Connecting the Dots in an Unconnected World

Saturday, February 25, 2012

Repainting the Baskets

This past week the Southern Baptist Convention Executive Committee heard a report from a study committee appointed, by Southern Baptist Convention President Bryant Wright, to examine the issue of changing the name of the Southern Baptist Convention. You can find the transcript of the report here

I am blessed to have people whom I trust implicitly who served on this task force. They have faithfully performed the task they were assigned to fulfill. I am grateful for their effort. However, the entire process is akin to a physician who diagnoses a patient with cancer and after significant consultation prescribes cosmetic surgery as the course of treatment. Southern Baptists seem to mistakenly think that some level of rebranding by using the descriptor "Great Commission Baptists" is going to change the evangelistic decline in which we find our convention. Allow me some observations.

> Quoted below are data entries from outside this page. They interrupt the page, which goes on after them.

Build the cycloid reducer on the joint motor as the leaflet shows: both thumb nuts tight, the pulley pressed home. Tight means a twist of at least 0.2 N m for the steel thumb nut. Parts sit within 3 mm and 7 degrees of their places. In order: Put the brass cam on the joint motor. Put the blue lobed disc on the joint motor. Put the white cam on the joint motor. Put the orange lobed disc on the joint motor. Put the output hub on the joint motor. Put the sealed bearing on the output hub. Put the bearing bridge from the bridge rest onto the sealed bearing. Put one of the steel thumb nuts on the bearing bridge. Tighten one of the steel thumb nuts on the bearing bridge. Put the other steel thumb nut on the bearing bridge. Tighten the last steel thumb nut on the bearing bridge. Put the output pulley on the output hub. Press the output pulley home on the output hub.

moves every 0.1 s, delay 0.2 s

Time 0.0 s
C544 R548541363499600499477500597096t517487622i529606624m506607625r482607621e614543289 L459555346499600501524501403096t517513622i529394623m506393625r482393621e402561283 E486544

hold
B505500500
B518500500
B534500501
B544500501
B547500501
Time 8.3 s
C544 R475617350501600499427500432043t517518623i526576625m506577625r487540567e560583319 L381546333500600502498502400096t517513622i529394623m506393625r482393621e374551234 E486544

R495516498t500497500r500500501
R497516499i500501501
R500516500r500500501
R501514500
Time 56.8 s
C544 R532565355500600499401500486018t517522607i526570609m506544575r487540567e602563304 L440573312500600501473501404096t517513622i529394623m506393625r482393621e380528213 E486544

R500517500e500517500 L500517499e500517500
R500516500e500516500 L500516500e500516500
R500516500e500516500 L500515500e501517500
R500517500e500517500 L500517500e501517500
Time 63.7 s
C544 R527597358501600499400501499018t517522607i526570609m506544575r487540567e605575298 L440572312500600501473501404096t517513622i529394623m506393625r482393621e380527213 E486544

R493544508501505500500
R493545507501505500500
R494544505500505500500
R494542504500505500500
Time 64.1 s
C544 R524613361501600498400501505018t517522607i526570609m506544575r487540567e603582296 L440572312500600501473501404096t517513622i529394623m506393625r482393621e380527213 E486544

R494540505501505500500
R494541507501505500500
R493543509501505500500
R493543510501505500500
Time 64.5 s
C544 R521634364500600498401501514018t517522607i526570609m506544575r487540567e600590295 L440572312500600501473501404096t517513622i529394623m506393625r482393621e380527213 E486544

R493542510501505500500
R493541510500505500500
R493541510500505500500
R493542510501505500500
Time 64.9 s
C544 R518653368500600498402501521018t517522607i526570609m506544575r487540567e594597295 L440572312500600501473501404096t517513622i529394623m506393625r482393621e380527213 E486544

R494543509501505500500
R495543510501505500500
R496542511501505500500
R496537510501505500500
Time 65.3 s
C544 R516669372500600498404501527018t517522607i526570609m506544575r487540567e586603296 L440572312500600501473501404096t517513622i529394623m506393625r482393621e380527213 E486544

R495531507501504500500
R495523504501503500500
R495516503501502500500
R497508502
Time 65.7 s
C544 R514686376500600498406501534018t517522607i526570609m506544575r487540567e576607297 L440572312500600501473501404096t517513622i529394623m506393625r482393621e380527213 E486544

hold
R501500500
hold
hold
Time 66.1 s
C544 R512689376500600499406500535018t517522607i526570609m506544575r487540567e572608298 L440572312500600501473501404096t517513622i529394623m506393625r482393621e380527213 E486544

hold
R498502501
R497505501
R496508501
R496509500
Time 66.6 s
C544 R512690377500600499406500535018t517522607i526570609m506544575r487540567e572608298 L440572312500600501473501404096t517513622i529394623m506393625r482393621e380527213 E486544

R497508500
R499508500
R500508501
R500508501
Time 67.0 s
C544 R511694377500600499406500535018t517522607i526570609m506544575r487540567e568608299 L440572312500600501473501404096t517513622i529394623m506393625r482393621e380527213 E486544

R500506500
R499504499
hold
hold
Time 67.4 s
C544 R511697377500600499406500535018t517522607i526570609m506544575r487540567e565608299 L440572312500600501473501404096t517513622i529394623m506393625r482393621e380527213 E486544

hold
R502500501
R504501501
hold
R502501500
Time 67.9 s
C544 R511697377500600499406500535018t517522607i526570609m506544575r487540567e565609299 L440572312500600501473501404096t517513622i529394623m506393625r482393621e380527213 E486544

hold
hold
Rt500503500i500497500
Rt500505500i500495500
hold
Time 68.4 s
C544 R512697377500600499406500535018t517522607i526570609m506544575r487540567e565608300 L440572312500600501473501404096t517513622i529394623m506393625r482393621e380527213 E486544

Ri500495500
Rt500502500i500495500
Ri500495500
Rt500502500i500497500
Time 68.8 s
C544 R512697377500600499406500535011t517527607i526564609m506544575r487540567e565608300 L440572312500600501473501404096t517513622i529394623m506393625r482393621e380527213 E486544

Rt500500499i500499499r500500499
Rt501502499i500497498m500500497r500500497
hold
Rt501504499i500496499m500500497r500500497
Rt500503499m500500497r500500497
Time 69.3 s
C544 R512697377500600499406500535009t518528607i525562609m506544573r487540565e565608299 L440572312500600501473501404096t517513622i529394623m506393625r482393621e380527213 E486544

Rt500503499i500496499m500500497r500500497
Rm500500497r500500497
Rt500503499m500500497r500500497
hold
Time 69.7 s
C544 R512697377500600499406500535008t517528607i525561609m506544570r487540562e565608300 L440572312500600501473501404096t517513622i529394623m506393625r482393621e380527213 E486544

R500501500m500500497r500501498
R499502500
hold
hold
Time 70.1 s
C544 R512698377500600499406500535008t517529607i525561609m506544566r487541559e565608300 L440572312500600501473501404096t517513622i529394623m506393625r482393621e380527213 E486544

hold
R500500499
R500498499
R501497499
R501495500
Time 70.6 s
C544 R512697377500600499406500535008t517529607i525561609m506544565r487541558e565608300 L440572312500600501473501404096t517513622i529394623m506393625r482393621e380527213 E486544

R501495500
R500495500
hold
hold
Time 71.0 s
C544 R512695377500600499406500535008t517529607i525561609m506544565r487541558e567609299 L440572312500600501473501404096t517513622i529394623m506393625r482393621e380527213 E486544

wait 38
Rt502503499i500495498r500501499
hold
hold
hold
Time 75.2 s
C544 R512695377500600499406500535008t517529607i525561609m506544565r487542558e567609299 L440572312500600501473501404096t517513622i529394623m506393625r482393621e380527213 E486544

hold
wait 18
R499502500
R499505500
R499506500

First, the real issue that is creating the decline in missions support and evangelism is the backslidden condition of those individuals who comprise the membership of Southern Baptist Convention churches. We have pursued a top down approach by attempting restructuring (GCR), now we are attempting rebranding (adding a descriptor to our name), when what we need is local church revival. We need a grassroots movement of God in our churches. A movement that changes the hearts of members, teachers, deacons, staff members and pastors in our local churches. This will not happen with a once a year "solemn assembly" approach. It will only happen when church members are regularly called to repentance and renewal for the task of the Great Commission.

Second, this recommendation is described as a "win-win" by task force chairman Jimmy Draper. The only possible way to arrive at a "win-win" solution is for both sides to compromise. In my experience when I attempt to please everyone I end up pleasing no one. Leadership is not about finding a middle ground compromise, it is about finding God's direction and following it. Who are we attempting to please? Is it possible that a fringe minority is wielding an disproportional influence on the work of the Southern Baptist Convention? While some may view this as a recommendation that will bring us together, it has the very real potential of creating an even greater divide. If our theology and mission does not cause us to walk together then a descriptor added to the name will not bring about greater cooperation.

Third, it seems possible that the Great Commission has become a tool to move our convention through the process of a planned redirecting. For the second time in three years we will be voting on a significant change with a branding title that includes the appellation of Great Commission. The Great Commission is not a title it is a task. We need less talking and more doing.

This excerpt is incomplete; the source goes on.